Property	Pre-computation framework
Read latency	Fast (read durable report)
Write/refresh latency	Slow (async batch job; staleness window)
Compute cost	Amortised across many reads
Operational complexity	High (workflow + retries + observability)
Tool author burden	Low (plug in domain logic)
Staleness	Acknowledged (see patterns/prioritised-refresh-by-utilisation-threshold)
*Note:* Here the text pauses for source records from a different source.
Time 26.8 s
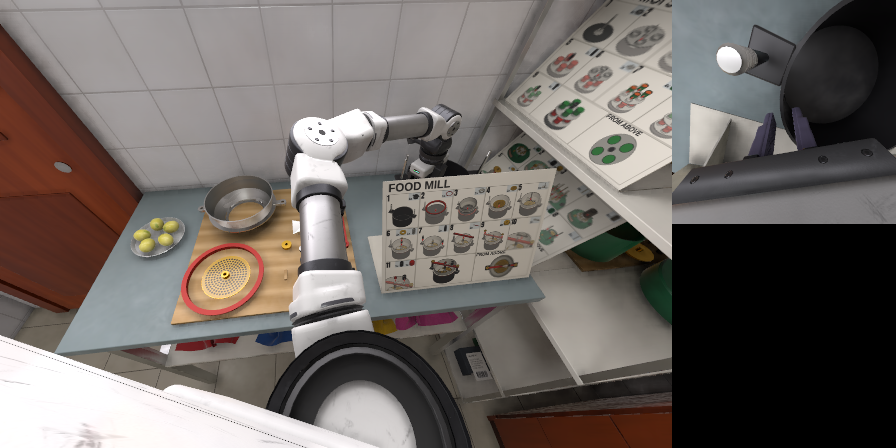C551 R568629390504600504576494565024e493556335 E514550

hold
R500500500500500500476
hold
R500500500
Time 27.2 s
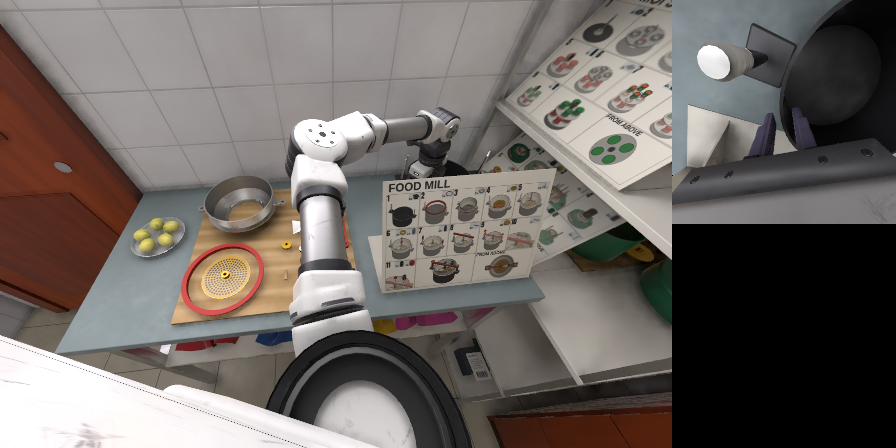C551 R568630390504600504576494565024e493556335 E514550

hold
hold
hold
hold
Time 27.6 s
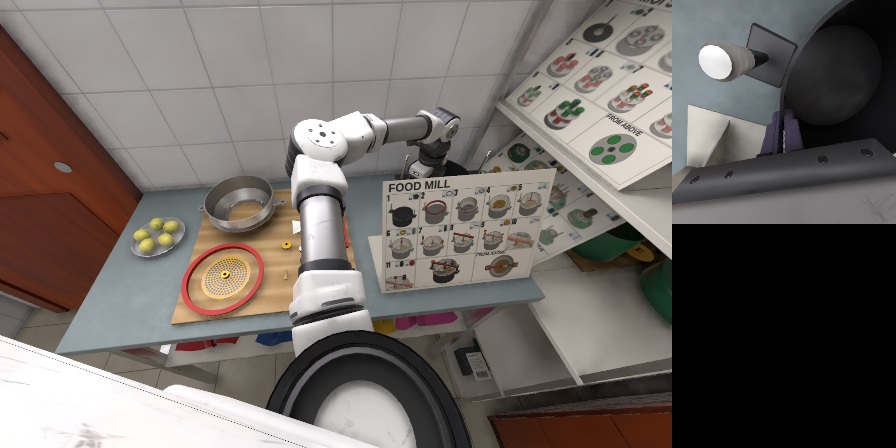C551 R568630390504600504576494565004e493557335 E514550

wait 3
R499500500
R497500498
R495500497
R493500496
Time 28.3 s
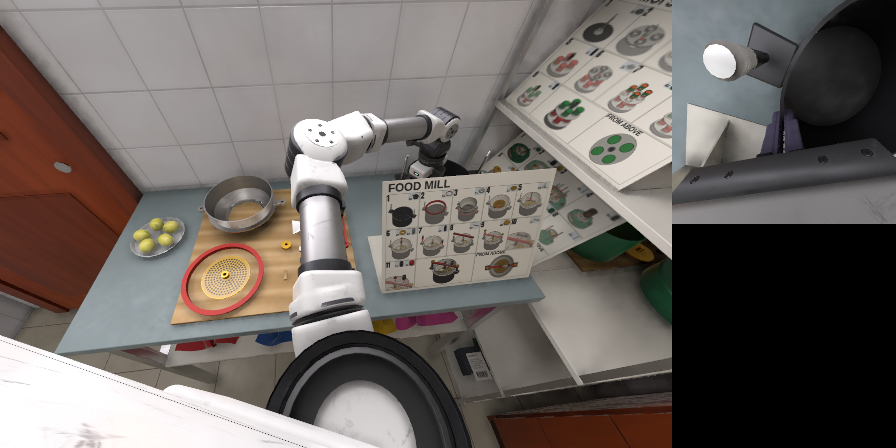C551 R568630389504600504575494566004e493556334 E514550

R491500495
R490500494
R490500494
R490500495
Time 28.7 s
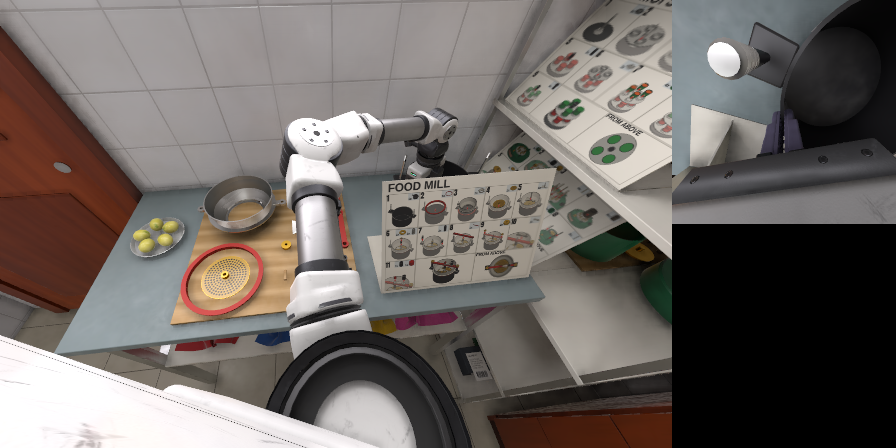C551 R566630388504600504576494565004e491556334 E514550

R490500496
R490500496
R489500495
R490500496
The hidden cost is the staleness window. Reports become stale as the underlying data evolves. Mitigations: pair with the prioritised-refresh strategy and surface staleness state in the UI.

Adjacent patterns¶

patterns/tiered-state-management-memcache-plus-db — the storage architecture under the framework. Intra-job state in Memcache; durable reports in the relational DB.
patterns/polymorphic-usage-tables-for-multi-tenant-scale — the multi-tenant DB-design decision for the persistent layer.
patterns/prioritised-refresh-by-utilisation-threshold — the refresh-policy lever that controls compute budget.
concepts/control-plane-data-plane-separation — the framework / tool separation maps directly: framework is the control plane (orchestration, batching, retries), tools are the data plane (per-domain compute).

Adjacent systems¶

MapReduce / Spark batch jobs — same general shape (init + parallel map + reduce), framework-driven, but typically batch-oriented over arbitrary data, not multi-tenant SaaS reporting.
Temporal workflows — same durability + retry semantics at the per-workflow level; the pre-computation framework can be implemented on top of Temporal-shaped engines.
Skipper — Airbnb's embedded workflow engine; structurally adjacent shape, with the durability commitment at the framework layer rather than around individual jobs.

Seen in¶

sources/2026-05-14-atlassian-optimisation-tools-for-jira-reducing-configuration-bloat (2026-05-14, Atlassian) — first canonical wiki home. The Atlassian Pre-computation Framework is the canonical instance, computing per-space entity-usage reports across Jira Cloud's multi-tenant fleet. The Initialise → Scan-steps → Finalise contract is named verbatim; the load-bearing scan-step trio (idempotent + thread-safe + order-agnostic) is documented; the platform / tool separation is articulated as the architectural commitment that lets the platform improve independently.